Define the Function Entrypoint

In the main function, create the network object and start the function

def main():
    lenet = LeNet()
    dataset = MnistDataset()
    kubenet = KubeLeNet(lenet, dataset)
    return kubenet.start()

Training a Network

First, you need to download the kubeml client. This can be found in the downloads section of the releases, or can be downloaded like:

$ curl -Lo kubeml https://github.com/diegostock12/kubeml/releases/download/0.1.2/kubeml \
&& chmod +x kubeml

Deploying a Function

Once you have written you function code, you can deploy it using the KubeML CLI.

$ kubeml function create --name example --code network.py

If you want to update the code of the function after fixing issues, the best way to do so is to use the fission CLI. This functionality might be added in the future to the kubeML CLI.
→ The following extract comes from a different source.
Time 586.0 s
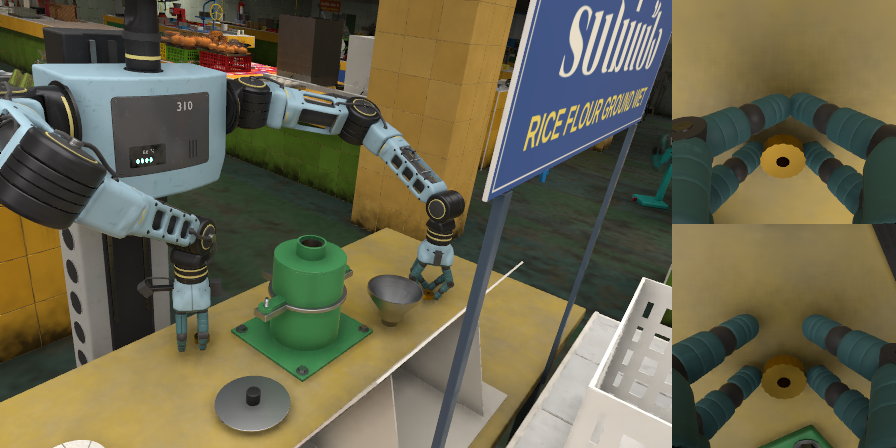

$ fission function update --name example --code network.py

Would update the function code.

Uploading a Dataset

To upload a dataset, create four different files (.npy or .pkl formats are accepted), with the train features and labels, and the test features and labels. After that, you can easily upload it with the CLI.
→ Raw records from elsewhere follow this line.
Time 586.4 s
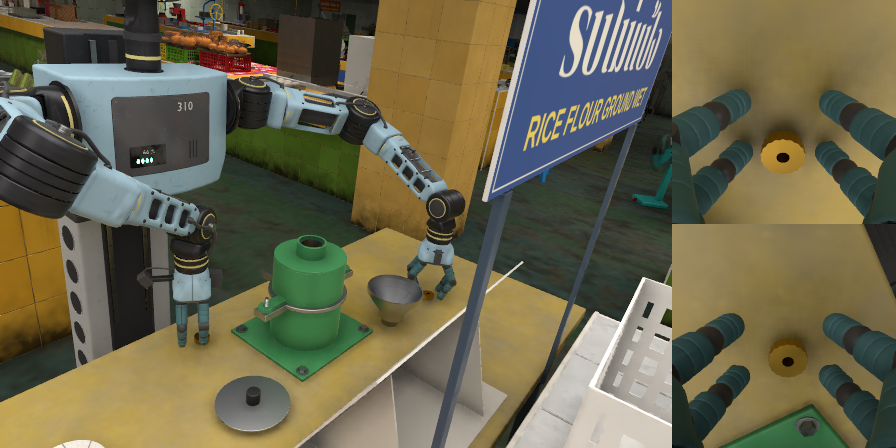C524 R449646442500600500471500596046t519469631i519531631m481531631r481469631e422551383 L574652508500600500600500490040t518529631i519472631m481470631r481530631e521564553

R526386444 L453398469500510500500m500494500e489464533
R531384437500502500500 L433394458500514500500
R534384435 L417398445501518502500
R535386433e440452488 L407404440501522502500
$ kubeml dataset create --name mnist \
    --traindata train.npy \
    --trainlabels y_train.npy \
    --testdata test.npy \
    --testlabels y_test.npy

Starting the Training

After the dataset and functions are created, start the training using the network and dataset names defined above.

$ kubeml train \
    --function example \
    --dataset mnist \
    --epochs 10 \
    --batch 128 \
    --lr 0.01

Other options include setting the parallelism --parallelism, --static, which keeps the parallelism stable (recommended for testing) , and validate-every which sets the number of epochs between validations.

Testing Locally

To test in your computer some options tested are MiniKube or MicroK8s. MicroK8s makes it easier to turn on GPU suppost by doing microk8s enable gpu. The only thing needed are NVIDIA Drivers build for CUDA 10.1+.